Então cheirava a relva e respirava o mar,
Entrelinhas cabiam no que era amanhã,
E eu, hesitante, lá tentava caminhar
Passo a passo em bicos de pés de lã,

Então o firmamento tinha mudado tanto,
Quase não reconhecia aquele espelho,
Apesar de ainda me lembrar o quanto

Tinha tanto medo de me tornar velho,
Ainda era possível ouvir neste canto
A eterna criança de rasgado joelho.

terça-feira, 15 de setembro de 2015

Um Homem Parado No Inverno

Um homem parado, parado no Inverno,
Seu perfil meio esboçado a cinzento,
Ao passar pelo quinto céu do inferno
Vai enfim perdendo o seu intento,

À queda de estrelas cadentes ele fica,
Outras vezes segue e vai perguntando
Quando passará esta vil hora maldita
Enquanto pelos ladrilhos se vai quedando,
   
De seus olhos lágrimas e outros mares,
Lembrando-o de tudo que já perdeu
E seus mil e um seres parecem vulgares

Então vai perguntando-se se já morreu
Do Inverno brada a brados singulares   
“Ninguém morrerá se aqui já viveu.”

Restos de Pegadas

Restos de pegadas de um dia fugido,
Vendo sombras ladeadas a cinzento,
Onde estarão as maravilhas que ei sentido
Terão todas sido mais um pouco de vento?

Por onde passo nenhum pássaro chilreia,
Levantam-se vendavais e não há norte,
Um homem velho por aqui se passeia
Ante os portões ferrugentos da morte,

Anseio luz onde apenas escuridão há,
Fechando os olhos, esperando o mundo,
Aos muitos desejos que tenho por cá

Abraço-os e arrasto-os num silêncio profundo,
Assim caem deuses e se vai o amanhã
No lento gotejar da passagem de um segundo.

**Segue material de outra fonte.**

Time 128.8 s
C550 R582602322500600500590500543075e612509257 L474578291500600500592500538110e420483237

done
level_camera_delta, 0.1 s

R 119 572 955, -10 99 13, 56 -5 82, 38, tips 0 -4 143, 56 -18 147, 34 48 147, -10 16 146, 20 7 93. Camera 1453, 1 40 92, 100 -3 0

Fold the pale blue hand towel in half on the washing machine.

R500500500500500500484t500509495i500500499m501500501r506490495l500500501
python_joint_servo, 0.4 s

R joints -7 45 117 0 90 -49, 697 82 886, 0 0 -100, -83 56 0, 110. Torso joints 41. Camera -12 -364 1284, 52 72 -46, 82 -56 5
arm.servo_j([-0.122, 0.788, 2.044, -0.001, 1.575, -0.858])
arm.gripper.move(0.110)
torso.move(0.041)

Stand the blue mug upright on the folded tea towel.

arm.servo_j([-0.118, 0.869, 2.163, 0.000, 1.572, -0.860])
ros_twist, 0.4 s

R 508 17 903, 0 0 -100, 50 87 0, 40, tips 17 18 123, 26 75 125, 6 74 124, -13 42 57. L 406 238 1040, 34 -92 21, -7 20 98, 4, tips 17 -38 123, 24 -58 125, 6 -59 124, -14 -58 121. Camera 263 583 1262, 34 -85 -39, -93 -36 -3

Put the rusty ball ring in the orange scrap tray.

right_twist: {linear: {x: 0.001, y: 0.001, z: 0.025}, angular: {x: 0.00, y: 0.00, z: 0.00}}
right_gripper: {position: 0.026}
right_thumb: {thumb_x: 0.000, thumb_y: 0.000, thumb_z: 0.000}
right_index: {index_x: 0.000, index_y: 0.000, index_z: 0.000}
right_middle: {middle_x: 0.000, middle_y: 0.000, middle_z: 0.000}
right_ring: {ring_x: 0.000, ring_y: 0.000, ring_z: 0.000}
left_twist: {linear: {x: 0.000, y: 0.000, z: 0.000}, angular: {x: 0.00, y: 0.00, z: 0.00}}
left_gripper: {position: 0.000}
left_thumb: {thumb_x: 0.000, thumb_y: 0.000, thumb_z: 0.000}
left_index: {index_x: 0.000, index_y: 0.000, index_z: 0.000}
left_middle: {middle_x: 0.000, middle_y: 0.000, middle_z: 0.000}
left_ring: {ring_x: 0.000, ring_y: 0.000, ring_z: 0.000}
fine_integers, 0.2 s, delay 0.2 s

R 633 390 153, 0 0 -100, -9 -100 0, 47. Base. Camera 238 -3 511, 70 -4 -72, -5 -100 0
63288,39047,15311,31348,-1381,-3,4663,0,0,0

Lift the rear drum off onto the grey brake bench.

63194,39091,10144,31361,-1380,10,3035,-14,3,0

sexta-feira, 4 de setembro de 2015

Por Instantes

Por instantes via rostos desaparecidos
De tempos que rugas iam cobrindo,
Eu que os julgava algures perdidos
No trilho por onde tenho vindo

Reconhecia alguns olhares e expressões
Pertencentes a outro tempo e lugar
Que sobre mim caíam como monções
Num sono do qual não havia despertar,

Eram topos de telhados e janelas abertas
E o meu coração tão, tão cansado,
Não havia sonho pelas horas incertas

E o mundo parecia já ter terminado,
Lá ia o viandante pelas ruas desertas
Por onde a si mesmo se ia deixando.

segunda-feira, 31 de agosto de 2015

As Lajes Vazias

As lajes vazias e porções da estrada,
Quando dias incompletos vão adiando
Aquela réstia de ar, um pouco de nada
Para um tiquetaque que vai passando,

Socorremos restos da lua e choramos
Esperando pela magia das horas soltas
E onde estávamos um beijo deixamos
A meios suspiros - a melhor das escoltas

Vem a noite meio apagada, sou sozinho
E dentre o que foi e entretanto já não é
Vou-me deixando pelo meu cantinho,

De costas para o sol e perdendo o dia
Houvesse um pouco mais de luz e fé
Ao passar tão vagaroso da hora tardia

quarta-feira, 19 de agosto de 2015

Um Beijo…

Um beijo… e o resto é deixado à estrada,
Este percurso vai sendo largado em escrita,
Onde milhares de estrelas tornam-se nada,
Pouco mais que sombras na hora maldita,

Vêm instantes que se recusam a aparecer,
Partimos na luz diáfana de recôndito lugar,
Para trás a paisagem deixa transparecer
O que em nós deixou um dia de esperar,

Mesmo de copo cheio, só mais um trago,
O rio corre e o vento sopra na rua deserta
E o poeta passa fome no meio do largo

Há quanto tempo não ouvem seus versos,
Há quanto tempo se foi pela hora incerta
Enquanto no asfalto os vê dispersos?

quinta-feira, 13 de agosto de 2015

Se Fosse Nas Asas e Plumas de Um Soneto

Se fosse nas asas e plumas de um soneto,
Voaria para outras margens e prados,
Faria de belo e sublime meu trajecto,
E então seria Amor por todos os lados,

Se fosse nas asas e plumas de um soneto,
Traria o Verão em cada palavra solta,
Confidenciaria à Lua em leve dueto
Uma trova fulgurante à sua volta,

Fosse eu um pouco de sol na noite escura,
Estafeta da palavra em busca anelante
Em eterna jornada em imensa aventura

Querendo só ir um pouco mais adiante
Pois não pretendo ter lar nesta sepultura
Não quero ser Vida em fôlego ofegante.

domingo, 9 de agosto de 2015

Pode Nem Parecer

Pode nem parecer, pode nem soar
Mas há dias em que não há nada
Que nos faça querer levantar
Ou até colocar o pé na estrada,

Há dias que passam sem dizer olá
E não desculpam a falta de palavras
Ao passar do tiquetaque da hora má
Cravam no peito suas mil e uma adagas,

Então coçámos a cabeça e perguntamos
Qual o ponto onde o mundo colapsou  
Onde será que ao sono nos deixámos

E porquê ter a alma limpa não bastou
Pois é ver o mundo que abandonámos
É ver aquilo que éramos e que já não sou.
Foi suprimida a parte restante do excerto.